Стас потянулся, спать не хотелось. Зато хотелось есть, чего он не делал уже трое суток. Ну да ничего, раз он жив, то уж от голода не подохнет. Он поднялся с кровати, причесал голову грязным гребнем с поломанными зубьями и отправился на улицу.
Город огромной махиной навис над ним, окружил со всех сторон, преграждая пути к отступлению.
Он чувствовал несвободу, вырваться из которой можно было только воспарив в небеса. Мегаполис распластался по земле, вознесся ввысь, вгрызся корнями в вытоптанный слой не то песка, не то глины. Все здесь было мертво. Земля утрамбована, обезжизнена, закована в латы асфальта. Из животных остались лишь изредка встречающиеся собаки, из птиц - мерзкие, прожорливые и грязные голуби, которых и птицами-то не назовешь. Растительности тоже мало, лишь чахлые, пропыленные деревья и взрощенная на какой-то химии травка, у которой даже оттенок неживой, ядовитый.

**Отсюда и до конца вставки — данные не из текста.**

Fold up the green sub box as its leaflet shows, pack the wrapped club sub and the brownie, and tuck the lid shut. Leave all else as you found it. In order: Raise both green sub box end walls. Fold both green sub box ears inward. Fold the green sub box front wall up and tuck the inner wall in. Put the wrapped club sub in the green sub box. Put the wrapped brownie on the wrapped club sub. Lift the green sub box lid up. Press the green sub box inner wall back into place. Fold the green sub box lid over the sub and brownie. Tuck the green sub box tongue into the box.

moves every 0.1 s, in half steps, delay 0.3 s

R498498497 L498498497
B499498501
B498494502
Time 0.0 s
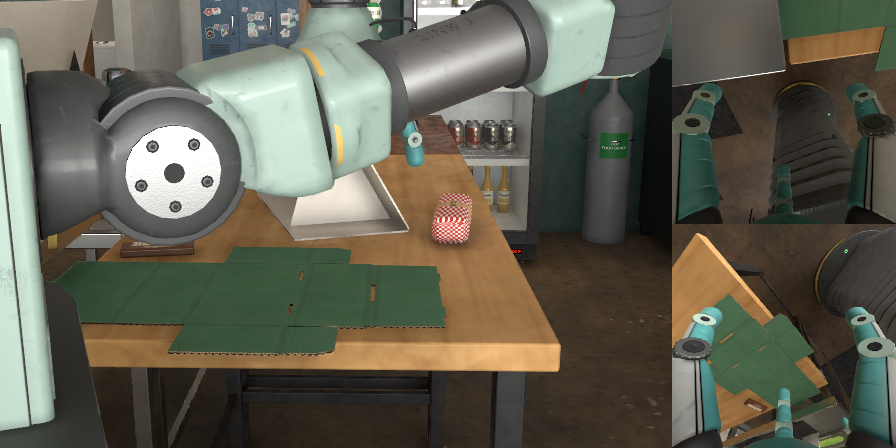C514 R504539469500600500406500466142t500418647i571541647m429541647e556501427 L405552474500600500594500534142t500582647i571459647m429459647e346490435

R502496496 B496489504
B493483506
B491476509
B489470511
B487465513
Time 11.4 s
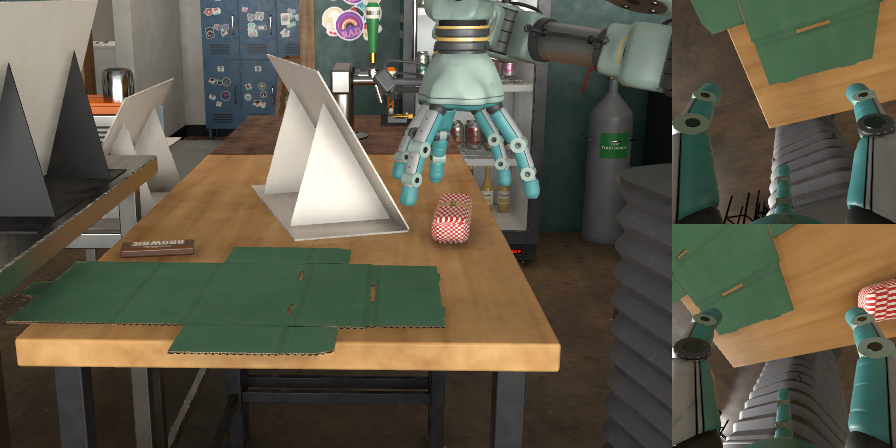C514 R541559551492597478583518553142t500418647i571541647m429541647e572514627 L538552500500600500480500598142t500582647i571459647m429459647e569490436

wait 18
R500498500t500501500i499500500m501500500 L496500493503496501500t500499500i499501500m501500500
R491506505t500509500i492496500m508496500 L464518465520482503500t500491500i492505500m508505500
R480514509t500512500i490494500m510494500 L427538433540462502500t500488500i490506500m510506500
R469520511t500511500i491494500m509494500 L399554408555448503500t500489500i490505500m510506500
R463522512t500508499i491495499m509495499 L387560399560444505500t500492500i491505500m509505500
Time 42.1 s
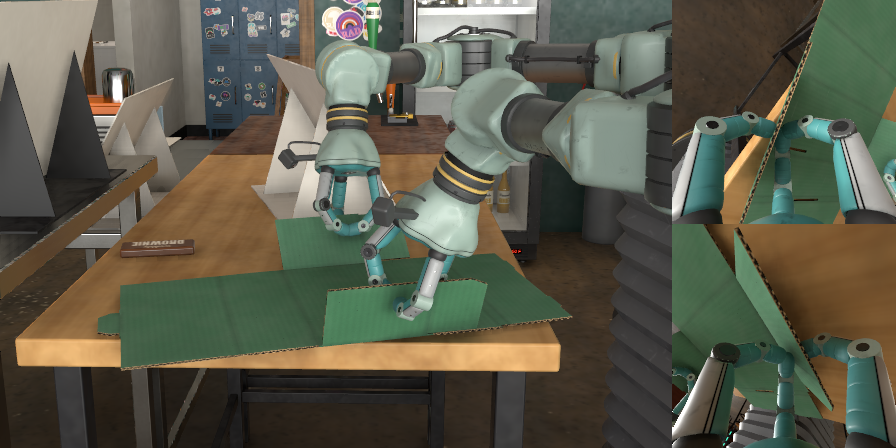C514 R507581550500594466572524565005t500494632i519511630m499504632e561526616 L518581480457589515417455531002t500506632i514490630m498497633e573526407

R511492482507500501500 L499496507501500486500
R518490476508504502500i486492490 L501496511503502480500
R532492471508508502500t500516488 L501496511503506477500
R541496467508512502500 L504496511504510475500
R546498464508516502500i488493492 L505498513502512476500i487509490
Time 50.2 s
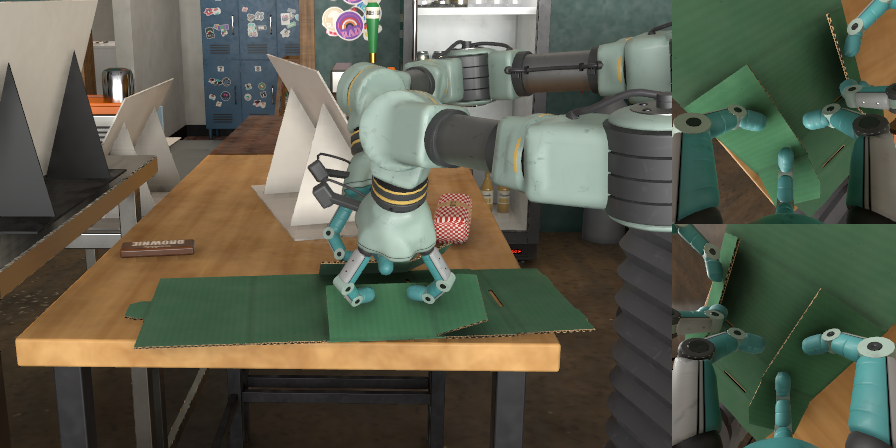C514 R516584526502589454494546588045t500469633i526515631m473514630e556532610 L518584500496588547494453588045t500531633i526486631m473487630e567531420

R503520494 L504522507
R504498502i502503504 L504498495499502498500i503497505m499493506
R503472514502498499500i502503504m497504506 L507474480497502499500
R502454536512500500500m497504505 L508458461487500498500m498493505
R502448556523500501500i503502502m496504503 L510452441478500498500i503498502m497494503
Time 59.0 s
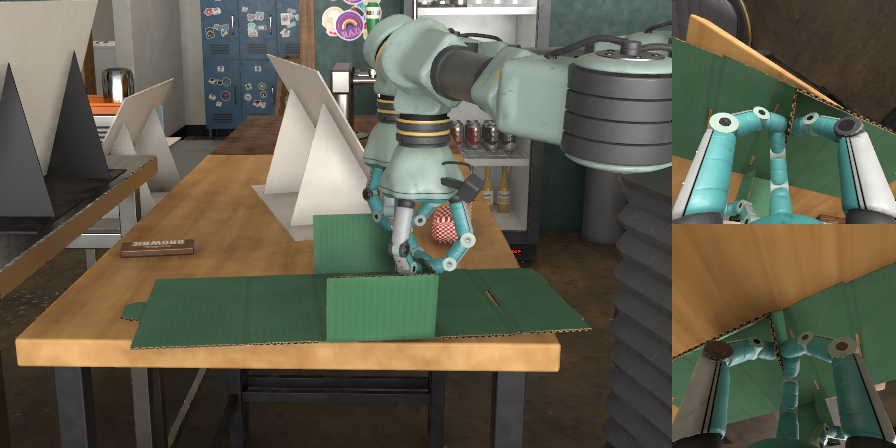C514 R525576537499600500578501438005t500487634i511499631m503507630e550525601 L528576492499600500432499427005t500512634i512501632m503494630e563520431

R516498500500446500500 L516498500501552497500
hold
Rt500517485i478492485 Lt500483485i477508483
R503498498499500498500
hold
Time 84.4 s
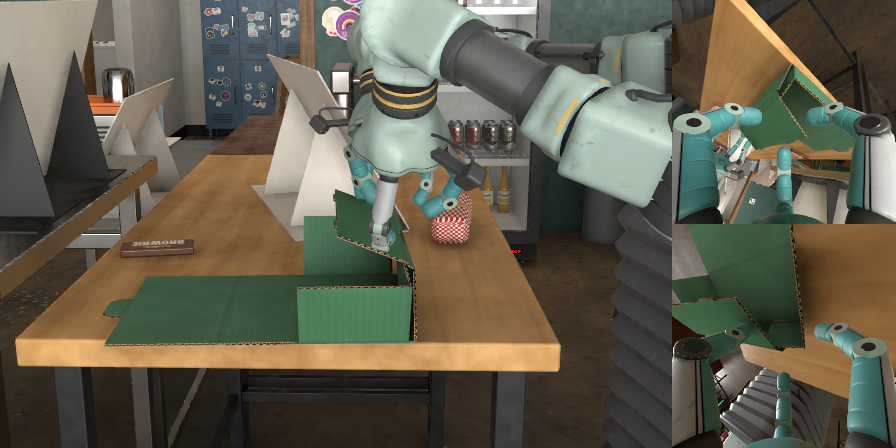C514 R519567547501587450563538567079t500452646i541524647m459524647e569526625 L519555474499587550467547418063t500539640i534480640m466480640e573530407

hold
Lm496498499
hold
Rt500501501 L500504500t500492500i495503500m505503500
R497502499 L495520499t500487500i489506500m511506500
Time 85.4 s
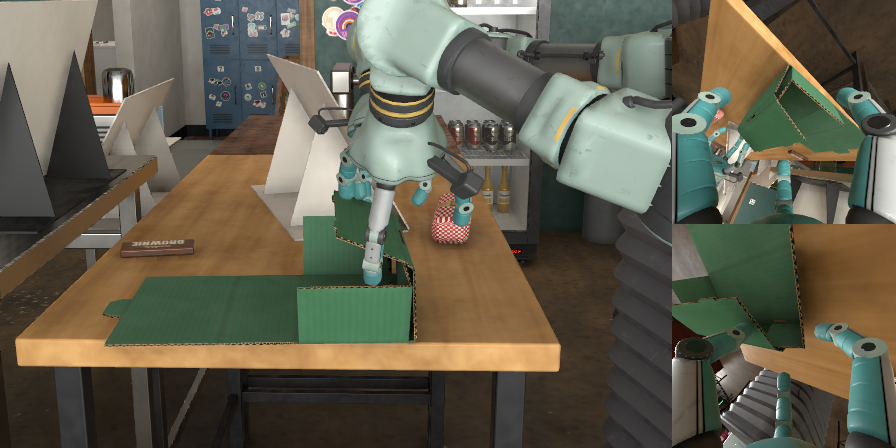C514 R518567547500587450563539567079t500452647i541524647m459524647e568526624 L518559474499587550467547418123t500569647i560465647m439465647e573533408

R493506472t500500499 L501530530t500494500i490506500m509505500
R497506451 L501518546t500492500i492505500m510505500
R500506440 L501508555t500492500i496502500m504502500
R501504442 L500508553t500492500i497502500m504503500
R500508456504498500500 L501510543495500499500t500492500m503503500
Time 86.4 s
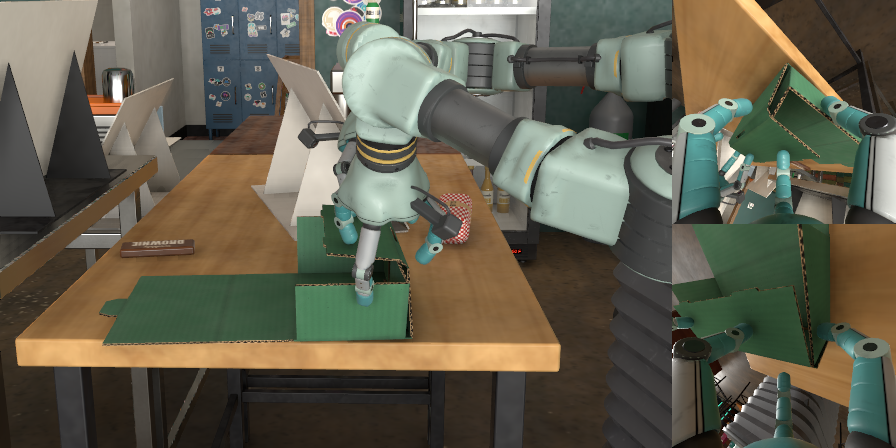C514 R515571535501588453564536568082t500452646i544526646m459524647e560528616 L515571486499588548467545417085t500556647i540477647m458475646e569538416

После того, как Стас покинул место, где родился и жил, он повидал много всякой дряни отравляющей чистую природу, но такого технического разврата, как здесь он не видел нигде. Ну на то Москва и столица, она всегда была Римом, государством в государстве, и жила по другим законам нежели вся остальная страна.
Стас шел по улице, ежился, боязливо оглядывался на безразличных прохожих. Хотя чего опасаться? Они идут себе и идут, семенят по делам, смотрят под ноги. Даже мужчины перестали смотреть по сторонам и заглядываться вслед красивым женщинам. Им нет никакого дела друг до друга, оно и понятно. Им нет никакого дела до него. Они не знают, что он не такой, что он совсем не такой, как они. Ну и слава богу. Они ему тоже безразличны. Пока безразличны, а там... Но не надо забегать вперед. Сначала надо поесть, потому что на пустой желудок даже мстить нельзя. Он может и подождать, он и так ждал четырнадцать лет, так что еще несколько месяцев погоды не сделают. Не надо зло кидаться на первого встречного, который может быть еще и не совсем конченый человек. Надо выждать, все как следует спланировать, чтобы попасть в того, в кого надо и по возможности ударить побольнее.